MediaBridge

Each S3 bucket is registered with its own IAM credentials, CloudFront configuration, display name, and root path. Admins assign users to specific buckets and control delete permission per assignment independently. Users see only the buckets they are assigned to. AWS credentials, bucket names, and S3 paths never leave the server. A user with access to one bucket has zero visibility into others even if they share the same AWS account.

File listings are served from a local metadata cache rather than hitting S3 on every page load. On a cache miss, the server paginates through S3 ListObjectsV2 to completion and stores the result. Browse data feeds directly into the search engine: folders you have already opened are pre-indexed, so the next search skips those S3 round trips entirely. The file browser supports inline preview (images, video, and PDFs render natively in-page without opening a new tab), grid and list view toggle, bulk select with bulk delete, and virtual folder creation that exists in the UI only until the first file is uploaded into it.

Files travel from the browser straight to S3. The MediaBridge server is never in the upload path. The backend generates a presigned PUT URL with content-type and content-length-range constraints baked into the signature, so S3 enforces the 25MB file size limit itself at the infrastructure level regardless of what the client sends. Multiple files upload in parallel with per-file progress bars. Before the presign request is made, the frontend checks for filename collisions in the current folder and prompts for explicit confirmation before any overwrite proceeds.

Search runs over WebSocket and streams results folder by folder as the engine walks the tree. No waiting for a full scan to complete before seeing anything. The traversal engine uses a LIFO task queue with up to ten concurrent workers doing depth-first S3 listing. Each folder is tracked with two independent flags: is_listed (direct contents cached from a previous browse) and is_complete (entire subtree including all descendants fully cached). Once a subtree is marked complete, all future searches read from SQL with zero S3 calls. Completeness is shared across users: one person doing a full traversal makes every subsequent search instant for everyone with access to that prefix.

From the bucket grid, before entering any individual bucket, a single search query fans out across all accessible buckets simultaneously. One WebSocket per bucket opens in parallel, each running the full DFS traversal engine independently.
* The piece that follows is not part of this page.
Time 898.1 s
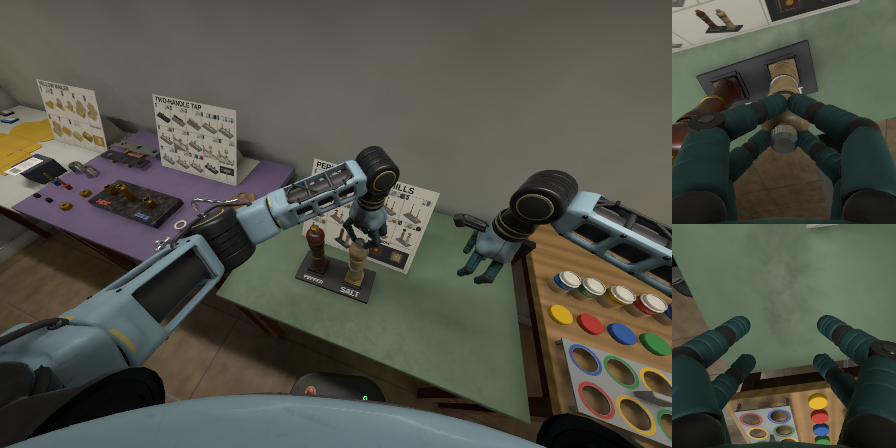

A live status bar shows which folder each worker is currently scanning across all buckets at once, giving real-time visibility into the work in progress. Results from all buckets stream into a unified view as they arrive, with grid and list modes, inline preview, and click-to-navigate directly from a folder result into that folder in the file browser.

When any user or process accesses an archived S3 object (Glacier or Deep Archive), the full restore pipeline fires automatically with no human intervention at any step. CloudTrail captures the access attempt, EventBridge routes the event to a Lambda, which calls MediaBridge to log the request. MediaBridge crons trigger RestoreObject on AWS, send a pre-notify email when the restore is initiated, and send a completion email when AWS fires ObjectRestore:Completed via a second Lambda. Notifications are batched per user with a 120-second debounce window: hitting 44 archived files at once produces one email listing all of them, not 44 separate messages. A 23-hour polling backstop handles the edge case where AWS never emits the completion event. The full pipeline is visible in the admin UI as a four-step card: user identified, restore initiated, file restored, user notified.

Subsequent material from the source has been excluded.